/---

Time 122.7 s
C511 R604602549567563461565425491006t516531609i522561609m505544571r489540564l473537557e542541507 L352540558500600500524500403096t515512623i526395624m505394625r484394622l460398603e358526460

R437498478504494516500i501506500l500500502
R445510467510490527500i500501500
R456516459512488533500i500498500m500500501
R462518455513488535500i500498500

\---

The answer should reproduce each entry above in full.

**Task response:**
Time 122.7 s
C511 R604602549567563461565425491006t516531609i522561609m505544571r489540564l473537557e542541507 L352540558500600500524500403096t515512623i526395624m505394625r484394622l460398603e358526460

R437498478504494516500i501506500l500500502
R445510467510490527500i500501500
R456516459512488533500i500498500m500500501
R462518455513488535500i500498500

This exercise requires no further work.